The Genius of Simplicity

Gray Cook and Mike Boyle weren’t trying to build a textbook model. They were trying to solve problems they saw every day—clients with bad backs, cranky knees, and shoulders that refused to cooperate.

Their insight was brutally simple:

  • Every joint has a primary role—either mobility (freedom of motion) or stability (control).

  • When one joint fails to do its job, the joints above and below compensate.

  • Compensation equals dysfunction. Dysfunction equals injury.

In other words: if you lose mobility in one area, the next joint up or down will have to pick up the slack—and that’s where pain usually shows up.

It’s not magic, and it’s not pseudoscience. It’s just anatomy and physics having a conversation.

The Human Stack

Here’s how the body typically breaks down, joint by joint.

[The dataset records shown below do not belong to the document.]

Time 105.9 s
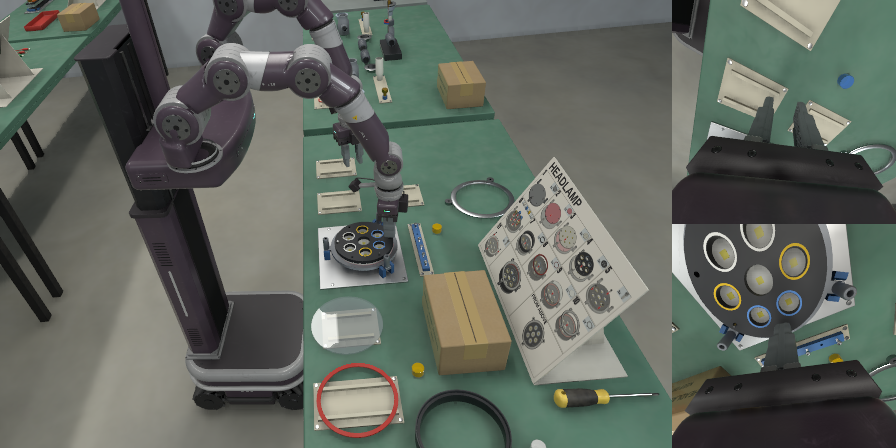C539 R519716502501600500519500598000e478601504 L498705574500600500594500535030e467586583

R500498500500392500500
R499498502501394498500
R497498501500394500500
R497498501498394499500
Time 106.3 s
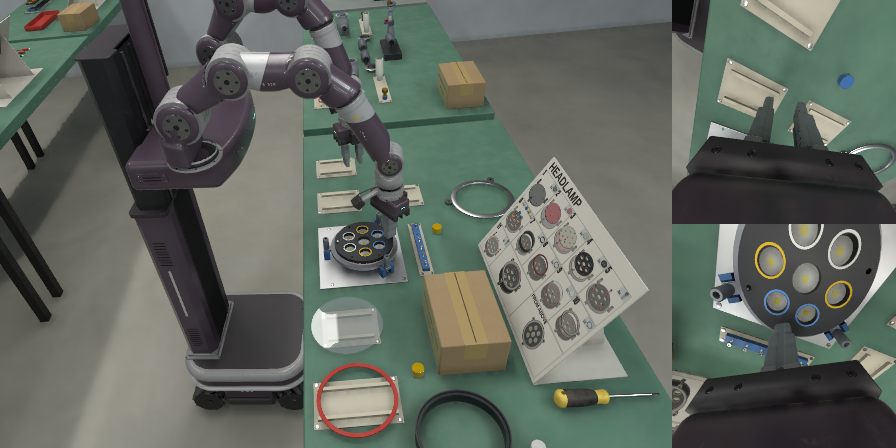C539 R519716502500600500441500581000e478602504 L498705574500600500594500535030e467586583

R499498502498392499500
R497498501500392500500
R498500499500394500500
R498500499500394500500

Simple, right? But simple doesn’t mean easy.

Take the ankle, for example. It’s designed for mobility—dorsiflexion, plantar flexion, inversion, eversion. When it stiffens up (usually from too much sitting, bad footwear, or old sprains), the knee, which is supposed to be stable, gets forced into awkward movement patterns.

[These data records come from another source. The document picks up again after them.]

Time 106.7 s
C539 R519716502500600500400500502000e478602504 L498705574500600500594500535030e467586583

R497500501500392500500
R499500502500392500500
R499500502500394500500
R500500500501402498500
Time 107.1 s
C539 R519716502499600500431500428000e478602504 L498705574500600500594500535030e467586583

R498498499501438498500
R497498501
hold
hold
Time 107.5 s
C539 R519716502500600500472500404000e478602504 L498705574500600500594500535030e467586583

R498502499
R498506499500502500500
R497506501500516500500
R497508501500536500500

That’s why limited ankle mobility is a silent killer for athletes—it shifts stress upward, leading to knee valgus, poor deceleration mechanics, and ACL risk.

The same thing happens up the chain: if the hips get tight, the lumbar spine starts moving too much, leading to back pain. If the thoracic spine locks up, the shoulders lose overhead mobility. It’s a domino effect.

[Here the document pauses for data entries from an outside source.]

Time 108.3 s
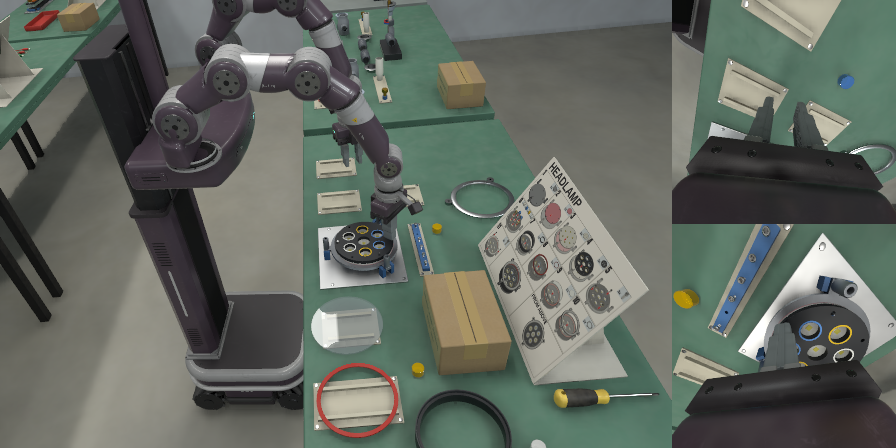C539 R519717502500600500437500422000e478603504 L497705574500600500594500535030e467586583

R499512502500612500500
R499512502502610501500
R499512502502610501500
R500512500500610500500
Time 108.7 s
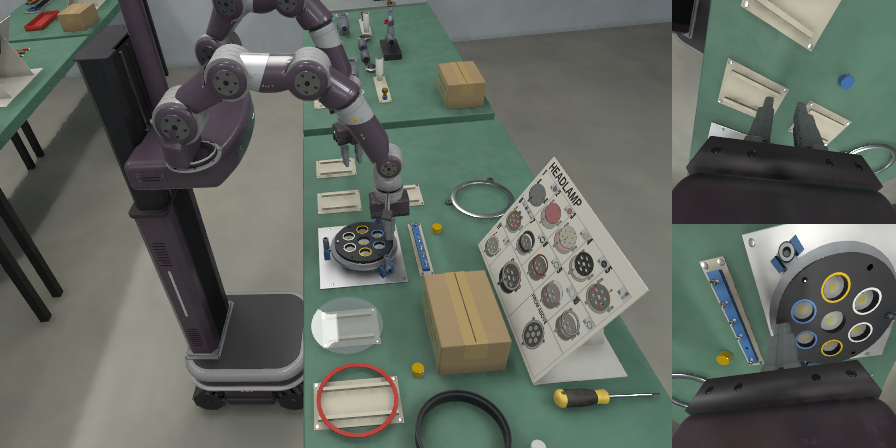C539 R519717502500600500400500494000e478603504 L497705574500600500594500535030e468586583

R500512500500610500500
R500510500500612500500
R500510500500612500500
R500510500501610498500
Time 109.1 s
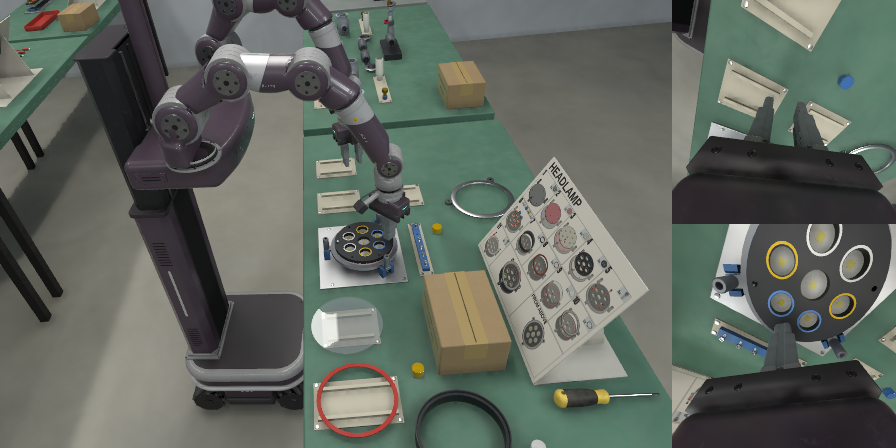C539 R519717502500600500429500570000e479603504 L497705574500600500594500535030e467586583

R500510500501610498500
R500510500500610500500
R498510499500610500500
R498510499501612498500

Why Every Athlete and Adult Should Care

You don’t need to be a pro athlete to apply this model. In fact, if you want to move well, feel good, and perform better at anything, this framework might be the most important thing you’ll ever understand about your body.

Here’s why..

Pain Is Usually a Symptom, Not the Problem

When your knee hurts, the real issue might be your ankle or hip. The Joint-by-Joint lens teaches you to look above and below the pain site before you start throwing random exercises at the problem.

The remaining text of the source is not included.